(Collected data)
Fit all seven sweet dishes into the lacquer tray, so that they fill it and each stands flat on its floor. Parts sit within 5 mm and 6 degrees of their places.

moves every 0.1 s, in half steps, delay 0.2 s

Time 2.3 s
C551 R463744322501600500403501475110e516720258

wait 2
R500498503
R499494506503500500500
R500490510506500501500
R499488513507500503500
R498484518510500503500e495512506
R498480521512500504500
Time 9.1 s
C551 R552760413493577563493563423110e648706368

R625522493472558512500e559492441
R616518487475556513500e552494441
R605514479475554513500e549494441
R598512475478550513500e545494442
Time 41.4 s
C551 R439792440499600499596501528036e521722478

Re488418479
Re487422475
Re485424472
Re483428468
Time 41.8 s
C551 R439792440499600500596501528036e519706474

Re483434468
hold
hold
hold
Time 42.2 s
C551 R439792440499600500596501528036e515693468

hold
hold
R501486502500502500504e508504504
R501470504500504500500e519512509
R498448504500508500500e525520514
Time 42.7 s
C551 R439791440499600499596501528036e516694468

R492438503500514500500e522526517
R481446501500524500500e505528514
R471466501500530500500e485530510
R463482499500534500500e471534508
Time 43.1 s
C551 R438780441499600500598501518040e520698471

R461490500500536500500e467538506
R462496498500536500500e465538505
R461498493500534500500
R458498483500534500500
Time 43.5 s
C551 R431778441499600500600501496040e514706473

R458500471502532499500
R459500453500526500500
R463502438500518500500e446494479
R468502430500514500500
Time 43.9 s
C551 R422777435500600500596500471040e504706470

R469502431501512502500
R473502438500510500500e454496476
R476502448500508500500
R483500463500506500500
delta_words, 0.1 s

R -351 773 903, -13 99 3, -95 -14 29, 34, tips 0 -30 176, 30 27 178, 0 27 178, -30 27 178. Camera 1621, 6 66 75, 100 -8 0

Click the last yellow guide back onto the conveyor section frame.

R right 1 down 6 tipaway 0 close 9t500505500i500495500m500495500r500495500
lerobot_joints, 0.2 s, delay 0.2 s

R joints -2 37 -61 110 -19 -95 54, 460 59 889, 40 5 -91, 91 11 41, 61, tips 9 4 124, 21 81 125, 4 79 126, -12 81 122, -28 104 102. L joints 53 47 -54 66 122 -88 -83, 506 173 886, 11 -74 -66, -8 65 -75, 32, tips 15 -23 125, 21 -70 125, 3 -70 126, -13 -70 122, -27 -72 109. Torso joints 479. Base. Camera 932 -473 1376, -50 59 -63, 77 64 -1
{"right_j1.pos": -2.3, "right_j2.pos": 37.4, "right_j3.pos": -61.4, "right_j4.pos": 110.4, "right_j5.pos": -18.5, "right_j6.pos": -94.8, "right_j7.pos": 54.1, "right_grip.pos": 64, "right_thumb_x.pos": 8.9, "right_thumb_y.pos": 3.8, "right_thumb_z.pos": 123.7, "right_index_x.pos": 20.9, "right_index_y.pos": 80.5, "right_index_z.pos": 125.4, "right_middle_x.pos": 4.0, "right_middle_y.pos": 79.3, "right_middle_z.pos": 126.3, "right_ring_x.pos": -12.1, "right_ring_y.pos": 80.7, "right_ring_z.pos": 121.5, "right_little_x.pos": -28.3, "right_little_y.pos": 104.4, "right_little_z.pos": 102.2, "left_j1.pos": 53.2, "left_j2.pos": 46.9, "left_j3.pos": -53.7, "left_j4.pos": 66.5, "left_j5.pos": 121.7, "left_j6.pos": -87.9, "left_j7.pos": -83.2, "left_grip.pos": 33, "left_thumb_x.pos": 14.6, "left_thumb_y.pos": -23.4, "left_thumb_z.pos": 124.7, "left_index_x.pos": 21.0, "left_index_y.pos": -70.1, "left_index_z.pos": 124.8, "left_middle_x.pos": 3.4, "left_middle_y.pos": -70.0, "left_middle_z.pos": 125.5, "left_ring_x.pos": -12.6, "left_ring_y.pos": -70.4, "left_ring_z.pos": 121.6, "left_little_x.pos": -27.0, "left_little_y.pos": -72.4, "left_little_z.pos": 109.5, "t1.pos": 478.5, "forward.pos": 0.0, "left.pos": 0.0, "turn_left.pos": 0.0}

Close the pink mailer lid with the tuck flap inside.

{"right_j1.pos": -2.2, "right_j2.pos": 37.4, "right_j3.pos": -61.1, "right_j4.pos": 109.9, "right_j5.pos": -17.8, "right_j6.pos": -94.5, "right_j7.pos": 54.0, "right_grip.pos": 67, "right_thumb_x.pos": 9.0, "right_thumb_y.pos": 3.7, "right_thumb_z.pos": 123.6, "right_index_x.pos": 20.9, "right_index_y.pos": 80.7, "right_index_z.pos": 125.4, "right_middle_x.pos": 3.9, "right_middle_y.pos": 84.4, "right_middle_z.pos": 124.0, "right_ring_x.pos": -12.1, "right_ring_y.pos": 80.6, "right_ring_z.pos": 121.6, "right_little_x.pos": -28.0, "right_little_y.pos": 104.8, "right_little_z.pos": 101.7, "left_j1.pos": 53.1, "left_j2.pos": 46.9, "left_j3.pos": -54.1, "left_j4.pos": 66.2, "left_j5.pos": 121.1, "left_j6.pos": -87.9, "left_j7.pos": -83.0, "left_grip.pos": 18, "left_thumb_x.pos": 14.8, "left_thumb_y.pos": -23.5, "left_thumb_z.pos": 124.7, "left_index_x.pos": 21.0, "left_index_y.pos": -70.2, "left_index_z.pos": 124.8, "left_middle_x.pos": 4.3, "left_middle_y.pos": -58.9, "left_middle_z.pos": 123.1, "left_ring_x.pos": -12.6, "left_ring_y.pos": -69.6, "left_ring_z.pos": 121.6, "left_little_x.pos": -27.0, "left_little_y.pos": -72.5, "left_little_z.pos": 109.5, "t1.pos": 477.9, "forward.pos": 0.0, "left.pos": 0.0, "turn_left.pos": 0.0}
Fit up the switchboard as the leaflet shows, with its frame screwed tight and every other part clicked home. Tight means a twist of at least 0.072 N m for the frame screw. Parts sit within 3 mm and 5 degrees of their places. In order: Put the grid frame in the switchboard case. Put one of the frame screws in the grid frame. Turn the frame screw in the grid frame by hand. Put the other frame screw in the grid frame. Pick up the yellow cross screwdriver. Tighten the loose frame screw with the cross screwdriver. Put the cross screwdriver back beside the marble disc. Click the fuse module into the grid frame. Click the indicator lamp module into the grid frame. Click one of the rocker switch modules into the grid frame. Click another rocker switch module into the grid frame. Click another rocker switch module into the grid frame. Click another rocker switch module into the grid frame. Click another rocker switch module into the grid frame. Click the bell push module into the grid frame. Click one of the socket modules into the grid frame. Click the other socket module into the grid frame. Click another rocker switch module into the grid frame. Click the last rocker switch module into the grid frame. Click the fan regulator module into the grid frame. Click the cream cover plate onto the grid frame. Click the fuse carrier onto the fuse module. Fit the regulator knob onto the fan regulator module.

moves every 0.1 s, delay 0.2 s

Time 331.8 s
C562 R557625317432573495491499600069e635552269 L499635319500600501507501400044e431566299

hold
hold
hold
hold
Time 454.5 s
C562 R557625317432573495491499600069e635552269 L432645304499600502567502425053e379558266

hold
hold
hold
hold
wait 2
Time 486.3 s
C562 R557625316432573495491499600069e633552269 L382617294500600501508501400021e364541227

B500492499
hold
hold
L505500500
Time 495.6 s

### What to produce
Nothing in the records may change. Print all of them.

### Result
Fit all seven sweet dishes into the lacquer tray, so that they fill it and each stands flat on its floor. Parts sit within 5 mm and 6 degrees of their places.

moves every 0.1 s, in half steps, delay 0.2 s

Time 2.3 s
C551 R463744322501600500403501475110e516720258

wait 2
R500498503
R499494506503500500500
R500490510506500501500
R499488513507500503500
R498484518510500503500e495512506
R498480521512500504500
Time 9.1 s
C551 R552760413493577563493563423110e648706368

R625522493472558512500e559492441
R616518487475556513500e552494441
R605514479475554513500e549494441
R598512475478550513500e545494442
Time 41.4 s
C551 R439792440499600499596501528036e521722478

Re488418479
Re487422475
Re485424472
Re483428468
Time 41.8 s
C551 R439792440499600500596501528036e519706474

Re483434468
hold
hold
hold
Time 42.2 s
C551 R439792440499600500596501528036e515693468

hold
hold
R501486502500502500504e508504504
R501470504500504500500e519512509
R498448504500508500500e525520514
Time 42.7 s
C551 R439791440499600499596501528036e516694468

R492438503500514500500e522526517
R481446501500524500500e505528514
R471466501500530500500e485530510
R463482499500534500500e471534508
Time 43.1 s
C551 R438780441499600500598501518040e520698471

R461490500500536500500e467538506
R462496498500536500500e465538505
R461498493500534500500
R458498483500534500500
Time 43.5 s
C551 R431778441499600500600501496040e514706473

R458500471502532499500
R459500453500526500500
R463502438500518500500e446494479
R468502430500514500500
Time 43.9 s
C551 R422777435500600500596500471040e504706470

R469502431501512502500
R473502438500510500500e454496476
R476502448500508500500
R483500463500506500500
delta_words, 0.1 s

R -351 773 903, -13 99 3, -95 -14 29, 34, tips 0 -30 176, 30 27 178, 0 27 178, -30 27 178. Camera 1621, 6 66 75, 100 -8 0

Click the last yellow guide back onto the conveyor section frame.

R right 1 down 6 tipaway 0 close 9t500505500i500495500m500495500r500495500
lerobot_joints, 0.2 s, delay 0.2 s

R joints -2 37 -61 110 -19 -95 54, 460 59 889, 40 5 -91, 91 11 41, 61, tips 9 4 124, 21 81 125, 4 79 126, -12 81 122, -28 104 102. L joints 53 47 -54 66 122 -88 -83, 506 173 886, 11 -74 -66, -8 65 -75, 32, tips 15 -23 125, 21 -70 125, 3 -70 126, -13 -70 122, -27 -72 109. Torso joints 479. Base. Camera 932 -473 1376, -50 59 -63, 77 64 -1
{"right_j1.pos": -2.3, "right_j2.pos": 37.4, "right_j3.pos": -61.4, "right_j4.pos": 110.4, "right_j5.pos": -18.5, "right_j6.pos": -94.8, "right_j7.pos": 54.1, "right_grip.pos": 64, "right_thumb_x.pos": 8.9, "right_thumb_y.pos": 3.8, "right_thumb_z.pos": 123.7, "right_index_x.pos": 20.9, "right_index_y.pos": 80.5, "right_index_z.pos": 125.4, "right_middle_x.pos": 4.0, "right_middle_y.pos": 79.3, "right_middle_z.pos": 126.3, "right_ring_x.pos": -12.1, "right_ring_y.pos": 80.7, "right_ring_z.pos": 121.5, "right_little_x.pos": -28.3, "right_little_y.pos": 104.4, "right_little_z.pos": 102.2, "left_j1.pos": 53.2, "left_j2.pos": 46.9, "left_j3.pos": -53.7, "left_j4.pos": 66.5, "left_j5.pos": 121.7, "left_j6.pos": -87.9, "left_j7.pos": -83.2, "left_grip.pos": 33, "left_thumb_x.pos": 14.6, "left_thumb_y.pos": -23.4, "left_thumb_z.pos": 124.7, "left_index_x.pos": 21.0, "left_index_y.pos": -70.1, "left_index_z.pos": 124.8, "left_middle_x.pos": 3.4, "left_middle_y.pos": -70.0, "left_middle_z.pos": 125.5, "left_ring_x.pos": -12.6, "left_ring_y.pos": -70.4, "left_ring_z.pos": 121.6, "left_little_x.pos": -27.0, "left_little_y.pos": -72.4, "left_little_z.pos": 109.5, "t1.pos": 478.5, "forward.pos": 0.0, "left.pos": 0.0, "turn_left.pos": 0.0}

Close the pink mailer lid with the tuck flap inside.

{"right_j1.pos": -2.2, "right_j2.pos": 37.4, "right_j3.pos": -61.1, "right_j4.pos": 109.9, "right_j5.pos": -17.8, "right_j6.pos": -94.5, "right_j7.pos": 54.0, "right_grip.pos": 67, "right_thumb_x.pos": 9.0, "right_thumb_y.pos": 3.7, "right_thumb_z.pos": 123.6, "right_index_x.pos": 20.9, "right_index_y.pos": 80.7, "right_index_z.pos": 125.4, "right_middle_x.pos": 3.9, "right_middle_y.pos": 84.4, "right_middle_z.pos": 124.0, "right_ring_x.pos": -12.1, "right_ring_y.pos": 80.6, "right_ring_z.pos": 121.6, "right_little_x.pos": -28.0, "right_little_y.pos": 104.8, "right_little_z.pos": 101.7, "left_j1.pos": 53.1, "left_j2.pos": 46.9, "left_j3.pos": -54.1, "left_j4.pos": 66.2, "left_j5.pos": 121.1, "left_j6.pos": -87.9, "left_j7.pos": -83.0, "left_grip.pos": 18, "left_thumb_x.pos": 14.8, "left_thumb_y.pos": -23.5, "left_thumb_z.pos": 124.7, "left_index_x.pos": 21.0, "left_index_y.pos": -70.2, "left_index_z.pos": 124.8, "left_middle_x.pos": 4.3, "left_middle_y.pos": -58.9, "left_middle_z.pos": 123.1, "left_ring_x.pos": -12.6, "left_ring_y.pos": -69.6, "left_ring_z.pos": 121.6, "left_little_x.pos": -27.0, "left_little_y.pos": -72.5, "left_little_z.pos": 109.5, "t1.pos": 477.9, "forward.pos": 0.0, "left.pos": 0.0, "turn_left.pos": 0.0}
Fit up the switchboard as the leaflet shows, with its frame screwed tight and every other part clicked home. Tight means a twist of at least 0.072 N m for the frame screw. Parts sit within 3 mm and 5 degrees of their places. In order: Put the grid frame in the switchboard case. Put one of the frame screws in the grid frame. Turn the frame screw in the grid frame by hand. Put the other frame screw in the grid frame. Pick up the yellow cross screwdriver. Tighten the loose frame screw with the cross screwdriver. Put the cross screwdriver back beside the marble disc. Click the fuse module into the grid frame. Click the indicator lamp module into the grid frame. Click one of the rocker switch modules into the grid frame. Click another rocker switch module into the grid frame. Click another rocker switch module into the grid frame. Click another rocker switch module into the grid frame. Click another rocker switch module into the grid frame. Click the bell push module into the grid frame. Click one of the socket modules into the grid frame. Click the other socket module into the grid frame. Click another rocker switch module into the grid frame. Click the last rocker switch module into the grid frame. Click the fan regulator module into the grid frame. Click the cream cover plate onto the grid frame. Click the fuse carrier onto the fuse module. Fit the regulator knob onto the fan regulator module.

moves every 0.1 s, delay 0.2 s

Time 331.8 s
C562 R557625317432573495491499600069e635552269 L499635319500600501507501400044e431566299

hold
hold
hold
hold
Time 454.5 s
C562 R557625317432573495491499600069e635552269 L432645304499600502567502425053e379558266

hold
hold
hold
hold
wait 2
Time 486.3 s
C562 R557625316432573495491499600069e633552269 L382617294500600501508501400021e364541227

B500492499
hold
hold
L505500500
Time 495.6 s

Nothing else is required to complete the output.